(related to Algorithm: Get the Cut Vertices and Biconnected Components of a Connected Graph)
We only provide a sketch of a proof:
The central idea of the proof can be understood by studying the example in the next figure, which shows schematically a connected graph with \(5\) biconnected components \(G_1,G_2,G_3,G_4\) and \(G_5\). The vertices \(x_2,x_4,x_6,x_8\) are cutvertices.
Imagine, we start the depth-first search (DFS) at, say, some vertex \(x_1\) in \(G_1\) and pass to a vertex \(x_3\) in \(G_2\) through the cutvertex \(x_2\). We might then leave \(G_2\) through the cutvertex \(x_4\) and reach the vertex \(x_5\) in \(G_3\). By the nature of the DFS, all the vertices of \(G_3\) must be traversed, before we come back to the cutvertex \(x_4\). Thus, \(G_3\) consists of exactly those vertices, which are connected to the neighbors of the cutvertex \(x_4\) in \(G_3\) such that they have been visited after the vertex \(x_4\). The check, if these neighbors have been visited after \(x_4\), is done by calculating the so-called lowpoint (see IF-command in the lines \(36 - 38\) of the algorithm).

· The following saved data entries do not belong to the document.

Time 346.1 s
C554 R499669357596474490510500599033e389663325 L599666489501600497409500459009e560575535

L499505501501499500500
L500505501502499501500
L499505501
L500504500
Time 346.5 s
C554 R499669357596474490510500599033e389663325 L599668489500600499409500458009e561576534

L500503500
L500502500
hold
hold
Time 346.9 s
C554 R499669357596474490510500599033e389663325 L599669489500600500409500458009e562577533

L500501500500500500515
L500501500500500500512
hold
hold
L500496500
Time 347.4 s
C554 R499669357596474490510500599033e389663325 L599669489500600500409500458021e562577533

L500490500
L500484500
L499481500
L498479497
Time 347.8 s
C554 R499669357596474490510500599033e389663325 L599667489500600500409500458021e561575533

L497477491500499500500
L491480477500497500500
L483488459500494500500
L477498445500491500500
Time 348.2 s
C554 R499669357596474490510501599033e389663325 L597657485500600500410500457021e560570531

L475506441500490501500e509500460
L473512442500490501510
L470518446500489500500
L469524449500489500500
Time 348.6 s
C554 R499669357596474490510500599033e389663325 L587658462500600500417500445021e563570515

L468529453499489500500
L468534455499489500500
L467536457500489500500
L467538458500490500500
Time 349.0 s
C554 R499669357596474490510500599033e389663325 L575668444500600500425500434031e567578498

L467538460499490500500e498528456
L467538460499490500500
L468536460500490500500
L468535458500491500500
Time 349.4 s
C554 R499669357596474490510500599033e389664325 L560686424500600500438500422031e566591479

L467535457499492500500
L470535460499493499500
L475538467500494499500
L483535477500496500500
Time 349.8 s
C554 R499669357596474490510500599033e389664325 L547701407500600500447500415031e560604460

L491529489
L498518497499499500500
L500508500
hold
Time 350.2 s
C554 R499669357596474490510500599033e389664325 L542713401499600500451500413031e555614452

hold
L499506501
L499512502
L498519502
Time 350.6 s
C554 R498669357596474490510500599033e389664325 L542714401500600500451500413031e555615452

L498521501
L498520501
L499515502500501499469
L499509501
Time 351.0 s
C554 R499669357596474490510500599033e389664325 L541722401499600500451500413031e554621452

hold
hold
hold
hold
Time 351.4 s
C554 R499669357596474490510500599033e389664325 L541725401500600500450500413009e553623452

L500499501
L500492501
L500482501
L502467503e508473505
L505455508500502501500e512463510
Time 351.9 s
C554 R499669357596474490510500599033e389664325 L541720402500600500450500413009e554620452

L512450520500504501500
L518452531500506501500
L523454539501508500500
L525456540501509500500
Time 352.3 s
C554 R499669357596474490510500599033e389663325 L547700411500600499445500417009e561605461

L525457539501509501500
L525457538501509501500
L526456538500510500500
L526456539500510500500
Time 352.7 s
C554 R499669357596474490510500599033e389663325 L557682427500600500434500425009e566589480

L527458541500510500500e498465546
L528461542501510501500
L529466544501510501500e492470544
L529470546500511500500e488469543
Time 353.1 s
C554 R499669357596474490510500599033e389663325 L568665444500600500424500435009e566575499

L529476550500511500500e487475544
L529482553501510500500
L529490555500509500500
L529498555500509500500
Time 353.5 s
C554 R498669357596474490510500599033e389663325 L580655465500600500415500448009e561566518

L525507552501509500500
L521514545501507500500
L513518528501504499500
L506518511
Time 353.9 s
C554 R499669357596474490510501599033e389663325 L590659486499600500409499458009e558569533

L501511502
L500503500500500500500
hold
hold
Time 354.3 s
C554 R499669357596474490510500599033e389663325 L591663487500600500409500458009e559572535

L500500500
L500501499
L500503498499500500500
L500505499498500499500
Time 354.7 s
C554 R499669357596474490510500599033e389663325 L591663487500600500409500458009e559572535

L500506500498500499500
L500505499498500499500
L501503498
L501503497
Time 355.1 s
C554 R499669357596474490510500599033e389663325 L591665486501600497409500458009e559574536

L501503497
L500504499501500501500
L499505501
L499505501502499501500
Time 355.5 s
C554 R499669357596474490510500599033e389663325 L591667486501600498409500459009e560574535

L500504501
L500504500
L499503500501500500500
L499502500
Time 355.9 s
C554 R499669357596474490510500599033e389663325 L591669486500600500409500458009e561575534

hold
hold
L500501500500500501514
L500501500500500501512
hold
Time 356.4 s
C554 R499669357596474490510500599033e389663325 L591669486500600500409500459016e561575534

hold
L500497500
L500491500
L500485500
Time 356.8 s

Matters get a little more complicated, if we re-enter \(G_2\) and, without traversing it completely, enter the biconnected component \(G_4\). Like \(G_3\) before, \(G_4\) this is a dead end and we have to traverse it completely, before again reentering \(G_2\) (after identifying \(G_4\) as a biconnected component and \(x_6\) as its cutvertex.
Fortunately, because we store all visited vertices in a stack, it does not matter, if we leave again \(G_2\) without traversing it completely. By the time we have found the last biconnected component (here \(G_5\)), we will finally traverse \(G_2\) completely, returning back to the cutvertex \(x_2\).
The method described above works pretty well for almost every starting vertex \(x_1\) (root of the DFS), if it is not a cutvertex, where we would fail to identify the cutvertex properly. However, for this special case, the first vertex is cutvertex, if and only if it has two or more descendants, i.e. points in the DFS, where we have to pass through this vertex to visit more biconnected components.